Change

It finally happened.

Last week, driving home from a playdate, with Kieran and Teyla in tow, lunchtime imminent, I couldn't find a single drive-thru restaurant that sounded good to me.

Culver's. McDonald's. Pizza Hut. Even Chick-fil-A.

(Oh wait. We don't have CFA. We eat heathen chicken. Never mind.)

They all sounded like junk. None of them tempted my palate. Not even the thought of a crispy, hot, salted French fry. Not even the siren call of a chocolate peanut butter malt. Not even my formerly beloved McChicken, which has sustained me through many a first trimester.

It no longer tempted me. I drove home and ate strawberries and yogurt for lunch.

It's a turning point, this. I have been been on a real food kick for a couple of years now. Slowly but steadily, I've cut junk food out of my diet. I replaced refined carbs with whole grain options. I stopped buying preprocessed stuff (except for Trader Joe's, because they do an amazing job of keeping even their preprocessed options fairly healthy).

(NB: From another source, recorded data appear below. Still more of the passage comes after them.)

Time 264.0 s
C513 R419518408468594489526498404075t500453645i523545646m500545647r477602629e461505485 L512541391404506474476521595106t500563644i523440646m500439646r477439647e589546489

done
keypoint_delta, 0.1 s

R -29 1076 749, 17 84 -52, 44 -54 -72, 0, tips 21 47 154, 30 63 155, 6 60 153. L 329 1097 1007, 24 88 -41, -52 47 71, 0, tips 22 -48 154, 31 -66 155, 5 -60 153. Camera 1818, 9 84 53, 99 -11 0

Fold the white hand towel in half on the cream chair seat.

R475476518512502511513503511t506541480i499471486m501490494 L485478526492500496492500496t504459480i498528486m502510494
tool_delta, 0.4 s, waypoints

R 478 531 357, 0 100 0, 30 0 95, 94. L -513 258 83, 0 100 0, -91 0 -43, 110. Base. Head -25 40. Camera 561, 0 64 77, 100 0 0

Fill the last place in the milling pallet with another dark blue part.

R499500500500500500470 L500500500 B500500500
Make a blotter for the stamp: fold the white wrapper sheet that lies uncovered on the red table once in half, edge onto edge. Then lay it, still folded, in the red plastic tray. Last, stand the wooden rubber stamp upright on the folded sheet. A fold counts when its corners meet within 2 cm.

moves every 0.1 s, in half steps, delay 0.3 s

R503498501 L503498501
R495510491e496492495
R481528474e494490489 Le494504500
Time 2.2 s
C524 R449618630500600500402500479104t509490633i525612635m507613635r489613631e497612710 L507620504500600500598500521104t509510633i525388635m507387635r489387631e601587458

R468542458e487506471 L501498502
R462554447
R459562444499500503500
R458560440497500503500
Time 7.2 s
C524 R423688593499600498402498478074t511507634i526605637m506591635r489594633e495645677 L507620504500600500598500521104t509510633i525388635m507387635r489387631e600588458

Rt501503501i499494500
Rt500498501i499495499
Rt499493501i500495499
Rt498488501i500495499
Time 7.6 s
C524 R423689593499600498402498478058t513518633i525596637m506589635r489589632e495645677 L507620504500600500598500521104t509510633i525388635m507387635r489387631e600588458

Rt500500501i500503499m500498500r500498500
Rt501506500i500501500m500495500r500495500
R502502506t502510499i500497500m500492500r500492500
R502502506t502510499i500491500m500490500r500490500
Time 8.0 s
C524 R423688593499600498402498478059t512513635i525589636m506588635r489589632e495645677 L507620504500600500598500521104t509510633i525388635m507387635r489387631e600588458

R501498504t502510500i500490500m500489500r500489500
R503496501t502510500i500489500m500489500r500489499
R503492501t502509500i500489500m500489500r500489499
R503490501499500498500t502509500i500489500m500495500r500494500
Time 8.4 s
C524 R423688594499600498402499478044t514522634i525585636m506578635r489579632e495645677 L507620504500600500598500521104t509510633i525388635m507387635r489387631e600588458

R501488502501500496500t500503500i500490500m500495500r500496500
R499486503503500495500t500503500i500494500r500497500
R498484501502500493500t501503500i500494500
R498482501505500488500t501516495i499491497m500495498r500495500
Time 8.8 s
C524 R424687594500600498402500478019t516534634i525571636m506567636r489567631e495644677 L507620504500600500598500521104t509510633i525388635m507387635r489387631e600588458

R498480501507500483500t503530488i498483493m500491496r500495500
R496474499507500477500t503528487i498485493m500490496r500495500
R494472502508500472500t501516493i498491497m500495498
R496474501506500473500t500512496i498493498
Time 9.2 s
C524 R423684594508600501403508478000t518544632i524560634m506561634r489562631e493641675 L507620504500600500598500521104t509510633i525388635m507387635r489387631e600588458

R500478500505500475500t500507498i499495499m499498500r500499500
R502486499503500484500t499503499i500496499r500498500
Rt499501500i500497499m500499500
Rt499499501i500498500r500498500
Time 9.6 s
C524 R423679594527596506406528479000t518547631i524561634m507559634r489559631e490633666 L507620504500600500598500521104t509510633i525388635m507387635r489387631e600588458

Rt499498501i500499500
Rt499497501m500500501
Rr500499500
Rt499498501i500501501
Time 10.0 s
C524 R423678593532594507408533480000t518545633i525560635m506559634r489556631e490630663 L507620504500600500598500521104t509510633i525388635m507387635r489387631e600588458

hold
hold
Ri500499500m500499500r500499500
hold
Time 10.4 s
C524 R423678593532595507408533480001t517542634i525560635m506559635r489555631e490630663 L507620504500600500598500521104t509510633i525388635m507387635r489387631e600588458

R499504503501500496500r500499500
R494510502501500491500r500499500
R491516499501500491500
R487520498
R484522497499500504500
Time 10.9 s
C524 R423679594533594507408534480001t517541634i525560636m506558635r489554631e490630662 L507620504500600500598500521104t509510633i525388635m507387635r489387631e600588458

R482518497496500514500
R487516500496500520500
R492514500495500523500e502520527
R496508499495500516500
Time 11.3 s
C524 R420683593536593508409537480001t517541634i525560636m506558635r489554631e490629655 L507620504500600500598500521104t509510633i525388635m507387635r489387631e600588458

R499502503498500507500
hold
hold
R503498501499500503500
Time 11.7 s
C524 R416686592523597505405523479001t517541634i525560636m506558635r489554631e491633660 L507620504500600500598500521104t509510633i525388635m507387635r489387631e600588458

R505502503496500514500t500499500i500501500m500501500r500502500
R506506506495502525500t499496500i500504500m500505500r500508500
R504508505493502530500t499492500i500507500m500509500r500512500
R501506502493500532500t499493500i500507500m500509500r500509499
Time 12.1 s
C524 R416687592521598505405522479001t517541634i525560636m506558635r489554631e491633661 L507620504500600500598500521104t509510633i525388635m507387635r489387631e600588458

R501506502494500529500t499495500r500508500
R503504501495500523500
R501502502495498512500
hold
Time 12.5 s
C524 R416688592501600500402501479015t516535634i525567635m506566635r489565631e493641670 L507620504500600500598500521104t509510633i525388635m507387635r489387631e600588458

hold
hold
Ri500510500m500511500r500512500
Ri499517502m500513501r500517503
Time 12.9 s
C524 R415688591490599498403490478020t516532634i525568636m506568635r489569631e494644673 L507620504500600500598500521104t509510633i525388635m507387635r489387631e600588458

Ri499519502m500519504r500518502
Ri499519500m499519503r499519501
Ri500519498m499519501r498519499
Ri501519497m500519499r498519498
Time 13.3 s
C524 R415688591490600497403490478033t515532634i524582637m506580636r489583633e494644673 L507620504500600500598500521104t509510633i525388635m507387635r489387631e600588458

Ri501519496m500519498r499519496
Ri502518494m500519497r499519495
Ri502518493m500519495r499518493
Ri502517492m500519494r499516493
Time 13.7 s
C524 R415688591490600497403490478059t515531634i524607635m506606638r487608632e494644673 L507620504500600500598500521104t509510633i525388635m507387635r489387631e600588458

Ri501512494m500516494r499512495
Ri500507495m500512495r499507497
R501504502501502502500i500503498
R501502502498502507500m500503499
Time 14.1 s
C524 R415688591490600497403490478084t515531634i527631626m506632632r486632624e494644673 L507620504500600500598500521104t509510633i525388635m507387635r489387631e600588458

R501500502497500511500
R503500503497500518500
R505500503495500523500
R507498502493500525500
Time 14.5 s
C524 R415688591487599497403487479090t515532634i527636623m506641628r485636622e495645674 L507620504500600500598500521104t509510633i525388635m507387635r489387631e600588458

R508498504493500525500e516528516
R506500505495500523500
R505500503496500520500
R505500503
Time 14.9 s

I buy free-range eggs and organic milk and grass-fed beef. I allow myself only one small treat a day, and even that is usually a square of dark chocolate or a slice of fruit pie.

My taste buds have finally caught up to my brain. I just don't enjoy the old stuff anymore. It isn't even hard to resist.

I've changed. Not only my habits, but my desires.

That, friends, it's true transformation.

It's something I've been thinking about lately, thanks to a post on failed New Year's resolutions from my friend Laura Parker. We are at that point in the year when so many of our bright and shiny intentions are battered and bruised. We aren't going to bed earlier. We aren't exercising much, unless you count that one week we made it to the gym and that time we chased the toddler in the Target parking lot. The only weight we've lost is from that bought with the flu. It's discouraging, especially for a optimist like me.


What I'm learning is this: True, lasting, deep change is hard. As I commented on Laura's post, it's like herding cats or swimming through Jell-O. Or both. At the same time. I think this is especially true the older we get. Our brains are wired now. It takes tremendous energy to get our synapses to move in a new direction. Habits are grooved into our gray matter, quite literally. Teaching ourselves new ways of coping, new methods of living takes time and slow-and-steady reinforcement. For most of us, change isn't overnight. We don't wake up one morning and - bam - we're different. 

But. Driving by McDonald's the other day, without even the slightest urge to turn in, I realized: Change is possible.

It's possible.

Don't give up.

Now, let's talk about my resolution to start working out again.